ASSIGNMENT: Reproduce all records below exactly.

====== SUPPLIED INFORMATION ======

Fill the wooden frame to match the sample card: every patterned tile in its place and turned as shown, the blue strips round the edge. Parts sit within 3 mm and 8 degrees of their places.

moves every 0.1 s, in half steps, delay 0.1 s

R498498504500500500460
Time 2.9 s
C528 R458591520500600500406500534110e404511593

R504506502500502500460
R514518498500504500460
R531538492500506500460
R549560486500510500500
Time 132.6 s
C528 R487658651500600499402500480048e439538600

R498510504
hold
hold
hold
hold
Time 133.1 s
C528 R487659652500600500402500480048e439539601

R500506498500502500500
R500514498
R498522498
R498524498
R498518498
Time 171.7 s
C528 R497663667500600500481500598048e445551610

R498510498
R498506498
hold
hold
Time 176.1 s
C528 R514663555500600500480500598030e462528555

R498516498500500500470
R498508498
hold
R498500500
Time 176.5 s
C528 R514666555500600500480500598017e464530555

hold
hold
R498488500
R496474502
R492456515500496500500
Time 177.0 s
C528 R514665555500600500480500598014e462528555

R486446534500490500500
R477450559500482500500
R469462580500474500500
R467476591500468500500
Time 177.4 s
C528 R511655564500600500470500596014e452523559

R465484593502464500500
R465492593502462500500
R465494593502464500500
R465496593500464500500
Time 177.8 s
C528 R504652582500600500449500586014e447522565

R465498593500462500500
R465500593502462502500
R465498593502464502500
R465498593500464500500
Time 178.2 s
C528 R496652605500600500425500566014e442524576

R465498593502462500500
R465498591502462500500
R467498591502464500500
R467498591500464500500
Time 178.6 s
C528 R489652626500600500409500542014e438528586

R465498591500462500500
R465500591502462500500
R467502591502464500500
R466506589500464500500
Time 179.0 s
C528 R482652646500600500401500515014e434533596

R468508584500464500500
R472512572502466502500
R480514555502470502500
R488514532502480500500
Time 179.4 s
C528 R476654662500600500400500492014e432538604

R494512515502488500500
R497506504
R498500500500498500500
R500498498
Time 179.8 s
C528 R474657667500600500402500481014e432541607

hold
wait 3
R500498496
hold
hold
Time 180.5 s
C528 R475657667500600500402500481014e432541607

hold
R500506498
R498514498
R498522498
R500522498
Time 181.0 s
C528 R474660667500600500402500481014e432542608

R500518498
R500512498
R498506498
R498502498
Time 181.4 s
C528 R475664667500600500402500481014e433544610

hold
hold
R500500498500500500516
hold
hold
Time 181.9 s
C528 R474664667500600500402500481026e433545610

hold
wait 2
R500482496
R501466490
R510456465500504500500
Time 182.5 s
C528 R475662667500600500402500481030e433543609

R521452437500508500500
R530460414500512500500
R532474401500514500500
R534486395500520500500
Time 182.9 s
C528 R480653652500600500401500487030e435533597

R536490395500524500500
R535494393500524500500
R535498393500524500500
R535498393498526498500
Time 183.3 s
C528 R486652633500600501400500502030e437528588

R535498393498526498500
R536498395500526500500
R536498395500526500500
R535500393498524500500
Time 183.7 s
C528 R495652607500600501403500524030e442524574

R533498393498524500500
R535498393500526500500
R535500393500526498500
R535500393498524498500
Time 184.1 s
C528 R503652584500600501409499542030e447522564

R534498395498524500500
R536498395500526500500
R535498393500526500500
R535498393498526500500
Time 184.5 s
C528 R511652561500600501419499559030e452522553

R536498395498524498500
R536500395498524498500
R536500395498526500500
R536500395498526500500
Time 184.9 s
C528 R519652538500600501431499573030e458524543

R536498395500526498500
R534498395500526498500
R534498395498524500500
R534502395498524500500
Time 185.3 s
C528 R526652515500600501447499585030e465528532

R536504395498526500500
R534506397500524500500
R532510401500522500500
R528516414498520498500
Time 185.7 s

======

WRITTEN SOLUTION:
Fill the wooden frame to match the sample card: every patterned tile in its place and turned as shown, the blue strips round the edge. Parts sit within 3 mm and 8 degrees of their places.

moves every 0.1 s, in half steps, delay 0.1 s

R498498504500500500460
Time 2.9 s
C528 R458591520500600500406500534110e404511593

R504506502500502500460
R514518498500504500460
R531538492500506500460
R549560486500510500500
Time 132.6 s
C528 R487658651500600499402500480048e439538600

R498510504
hold
hold
hold
hold
Time 133.1 s
C528 R487659652500600500402500480048e439539601

R500506498500502500500
R500514498
R498522498
R498524498
R498518498
Time 171.7 s
C528 R497663667500600500481500598048e445551610

R498510498
R498506498
hold
hold
Time 176.1 s
C528 R514663555500600500480500598030e462528555

R498516498500500500470
R498508498
hold
R498500500
Time 176.5 s
C528 R514666555500600500480500598017e464530555

hold
hold
R498488500
R496474502
R492456515500496500500
Time 177.0 s
C528 R514665555500600500480500598014e462528555

R486446534500490500500
R477450559500482500500
R469462580500474500500
R467476591500468500500
Time 177.4 s
C528 R511655564500600500470500596014e452523559

R465484593502464500500
R465492593502462500500
R465494593502464500500
R465496593500464500500
Time 177.8 s
C528 R504652582500600500449500586014e447522565

R465498593500462500500
R465500593502462502500
R465498593502464502500
R465498593500464500500
Time 178.2 s
C528 R496652605500600500425500566014e442524576

R465498593502462500500
R465498591502462500500
R467498591502464500500
R467498591500464500500
Time 178.6 s
C528 R489652626500600500409500542014e438528586

R465498591500462500500
R465500591502462500500
R467502591502464500500
R466506589500464500500
Time 179.0 s
C528 R482652646500600500401500515014e434533596

R468508584500464500500
R472512572502466502500
R480514555502470502500
R488514532502480500500
Time 179.4 s
C528 R476654662500600500400500492014e432538604

R494512515502488500500
R497506504
R498500500500498500500
R500498498
Time 179.8 s
C528 R474657667500600500402500481014e432541607

hold
wait 3
R500498496
hold
hold
Time 180.5 s
C528 R475657667500600500402500481014e432541607

hold
R500506498
R498514498
R498522498
R500522498
Time 181.0 s
C528 R474660667500600500402500481014e432542608

R500518498
R500512498
R498506498
R498502498
Time 181.4 s
C528 R475664667500600500402500481014e433544610

hold
hold
R500500498500500500516
hold
hold
Time 181.9 s
C528 R474664667500600500402500481026e433545610

hold
wait 2
R500482496
R501466490
R510456465500504500500
Time 182.5 s
C528 R475662667500600500402500481030e433543609

R521452437500508500500
R530460414500512500500
R532474401500514500500
R534486395500520500500
Time 182.9 s
C528 R480653652500600500401500487030e435533597

R536490395500524500500
R535494393500524500500
R535498393500524500500
R535498393498526498500
Time 183.3 s
C528 R486652633500600501400500502030e437528588

R535498393498526498500
R536498395500526500500
R536498395500526500500
R535500393498524500500
Time 183.7 s
C528 R495652607500600501403500524030e442524574

R533498393498524500500
R535498393500526500500
R535500393500526498500
R535500393498524498500
Time 184.1 s
C528 R503652584500600501409499542030e447522564

R534498395498524500500
R536498395500526500500
R535498393500526500500
R535498393498526500500
Time 184.5 s
C528 R511652561500600501419499559030e452522553

R536498395498524498500
R536500395498524498500
R536500395498526500500
R536500395498526500500
Time 184.9 s
C528 R519652538500600501431499573030e458524543

R536498395500526498500
R534498395500526498500
R534498395498524500500
R534502395498524500500
Time 185.3 s
C528 R526652515500600501447499585030e465528532

R536504395498526500500
R534506397500524500500
R532510401500522500500
R528516414498520498500
Time 185.7 s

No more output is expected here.